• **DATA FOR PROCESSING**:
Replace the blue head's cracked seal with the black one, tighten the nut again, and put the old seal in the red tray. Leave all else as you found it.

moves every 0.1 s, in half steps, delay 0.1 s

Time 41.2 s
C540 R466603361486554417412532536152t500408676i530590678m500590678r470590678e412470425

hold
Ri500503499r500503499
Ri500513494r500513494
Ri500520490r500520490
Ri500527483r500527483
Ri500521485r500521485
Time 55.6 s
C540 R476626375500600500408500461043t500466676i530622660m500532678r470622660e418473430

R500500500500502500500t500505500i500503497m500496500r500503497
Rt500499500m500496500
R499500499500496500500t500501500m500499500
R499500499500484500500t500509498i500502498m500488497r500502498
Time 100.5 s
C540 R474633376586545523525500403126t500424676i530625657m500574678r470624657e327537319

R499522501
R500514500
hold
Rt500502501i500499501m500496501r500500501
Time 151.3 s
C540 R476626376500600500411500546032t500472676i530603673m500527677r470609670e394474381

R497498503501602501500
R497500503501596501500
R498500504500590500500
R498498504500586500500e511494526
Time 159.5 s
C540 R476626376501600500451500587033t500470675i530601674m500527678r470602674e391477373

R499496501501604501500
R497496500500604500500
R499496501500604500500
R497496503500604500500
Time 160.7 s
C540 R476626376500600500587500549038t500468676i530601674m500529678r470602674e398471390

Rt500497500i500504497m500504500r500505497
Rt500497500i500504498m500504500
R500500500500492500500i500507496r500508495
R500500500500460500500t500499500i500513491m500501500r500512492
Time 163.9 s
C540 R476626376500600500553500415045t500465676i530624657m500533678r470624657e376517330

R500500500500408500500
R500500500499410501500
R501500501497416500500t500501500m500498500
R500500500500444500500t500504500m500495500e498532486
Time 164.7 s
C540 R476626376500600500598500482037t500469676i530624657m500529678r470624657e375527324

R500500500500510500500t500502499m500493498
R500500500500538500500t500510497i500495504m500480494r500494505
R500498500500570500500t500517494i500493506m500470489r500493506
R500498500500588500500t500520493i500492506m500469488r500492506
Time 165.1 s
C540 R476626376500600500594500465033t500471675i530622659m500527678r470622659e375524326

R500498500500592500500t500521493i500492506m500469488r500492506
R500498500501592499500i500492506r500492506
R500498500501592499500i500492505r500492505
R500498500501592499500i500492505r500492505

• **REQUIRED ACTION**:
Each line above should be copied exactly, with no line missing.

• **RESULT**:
Replace the blue head's cracked seal with the black one, tighten the nut again, and put the old seal in the red tray. Leave all else as you found it.

moves every 0.1 s, in half steps, delay 0.1 s

Time 41.2 s
C540 R466603361486554417412532536152t500408676i530590678m500590678r470590678e412470425

hold
Ri500503499r500503499
Ri500513494r500513494
Ri500520490r500520490
Ri500527483r500527483
Ri500521485r500521485
Time 55.6 s
C540 R476626375500600500408500461043t500466676i530622660m500532678r470622660e418473430

R500500500500502500500t500505500i500503497m500496500r500503497
Rt500499500m500496500
R499500499500496500500t500501500m500499500
R499500499500484500500t500509498i500502498m500488497r500502498
Time 100.5 s
C540 R474633376586545523525500403126t500424676i530625657m500574678r470624657e327537319

R499522501
R500514500
hold
Rt500502501i500499501m500496501r500500501
Time 151.3 s
C540 R476626376500600500411500546032t500472676i530603673m500527677r470609670e394474381

R497498503501602501500
R497500503501596501500
R498500504500590500500
R498498504500586500500e511494526
Time 159.5 s
C540 R476626376501600500451500587033t500470675i530601674m500527678r470602674e391477373

R499496501501604501500
R497496500500604500500
R499496501500604500500
R497496503500604500500
Time 160.7 s
C540 R476626376500600500587500549038t500468676i530601674m500529678r470602674e398471390

Rt500497500i500504497m500504500r500505497
Rt500497500i500504498m500504500
R500500500500492500500i500507496r500508495
R500500500500460500500t500499500i500513491m500501500r500512492
Time 163.9 s
C540 R476626376500600500553500415045t500465676i530624657m500533678r470624657e376517330

R500500500500408500500
R500500500499410501500
R501500501497416500500t500501500m500498500
R500500500500444500500t500504500m500495500e498532486
Time 164.7 s
C540 R476626376500600500598500482037t500469676i530624657m500529678r470624657e375527324

R500500500500510500500t500502499m500493498
R500500500500538500500t500510497i500495504m500480494r500494505
R500498500500570500500t500517494i500493506m500470489r500493506
R500498500500588500500t500520493i500492506m500469488r500492506
Time 165.1 s
C540 R476626376500600500594500465033t500471675i530622659m500527678r470622659e375524326

R500498500500592500500t500521493i500492506m500469488r500492506
R500498500501592499500i500492506r500492506
R500498500501592499500i500492505r500492505
R500498500501592499500i500492505r500492505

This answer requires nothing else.